Gosh I gasped at that message. That's a dagger to the heart. ☹️

Goldpaw · 30/06/2023 12:18

GlorianaCervixia · 29/06/2023 21:35

I think she wants you to reply very much but she has to ensure that you will be in the wrong if you do so. As others have said, the only thing to do is not reply.

I agree. But she only wants Chopin to reply so that she can start the whole, "You're wrong." thing all over again and have her apologising and grovelling.

Which I hope Chopin won't do.

LB will panic at no response, no response means no money/expensive goods, and I think Chopin will find DD will be back in touch soon enough...

billy1966 · 30/06/2023 17:12

DoristheDuchess · 29/06/2023 17:41

I actually think this is a calculated move to keep you on the hook for more money and more manipulation. Sorry to say that but I think it's true.

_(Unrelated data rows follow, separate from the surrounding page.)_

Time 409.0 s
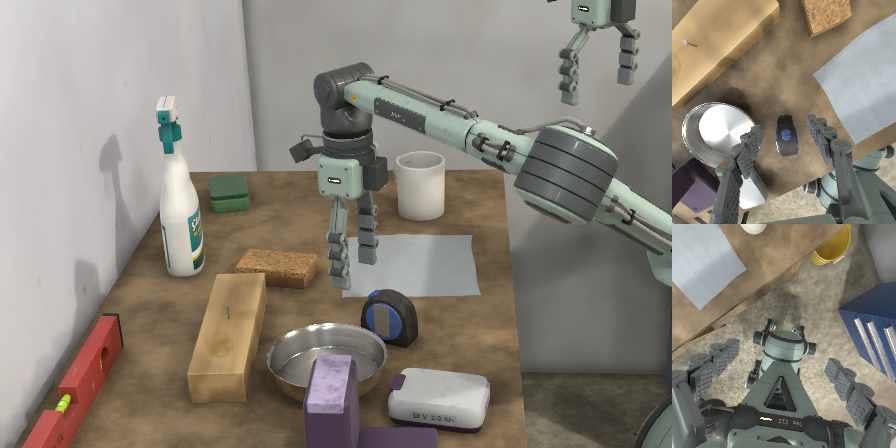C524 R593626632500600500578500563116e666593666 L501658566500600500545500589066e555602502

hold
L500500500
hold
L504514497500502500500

With the GC, you were always buying things or providing support. Now you've taken a step back, DD is trying to hoover you back in on her terms. Make you feel sad and desperate, but control the flow of communication to maximum effect. This is abusive behaviour.

You've always blamed LB, but your DD knows exactly what she is doing and if you didn't believe that before, now you can see she is trying to do it all over again. That's not the action of someone controlled by another and its not ASD, its a calculation of her part and its time you really processed that. She is chosing this behaviour.

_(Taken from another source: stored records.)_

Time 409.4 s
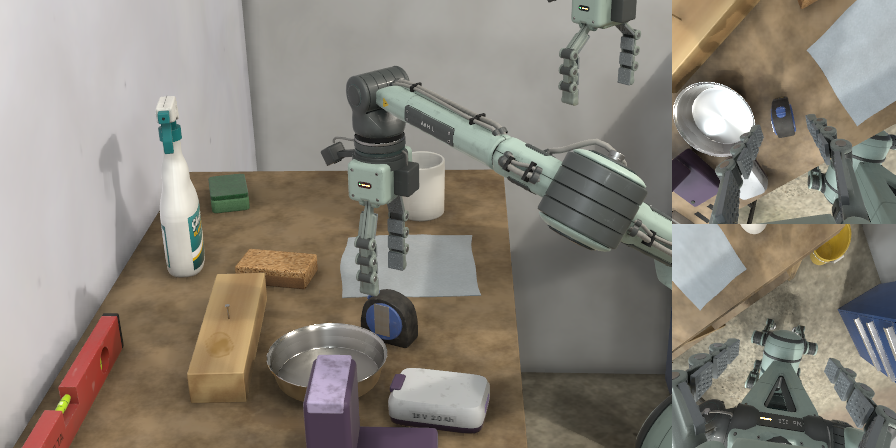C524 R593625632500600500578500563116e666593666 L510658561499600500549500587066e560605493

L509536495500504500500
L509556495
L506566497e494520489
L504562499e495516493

It's time to drop the rope and really accept who she is. Take a deep breath and know you've done all you can, time to focus on your other children.

'God give me the serenity to accept things which cannot be changed; Give me courage to change things which must be changed; And the wisdom to distinguish one from the other'.

I agree with this and also with @BadNomad, that she wants to ensure your will includes all her children.

Her sisters have rightly chosen not to respond to her, so she has decided that the cycle needs to start again, with you constantly wrong footed.

I understand that you have huge difficulty for believing she is who she has clearly shown herself to be.

Dropping the rope and praying for acceptance of what you cannot change whilst enjoying your other daughters is the best use of your time.

Wishing you strength.

Ffaldiri · 30/06/2023 17:26

I think I'd have to block her now for my own mental health.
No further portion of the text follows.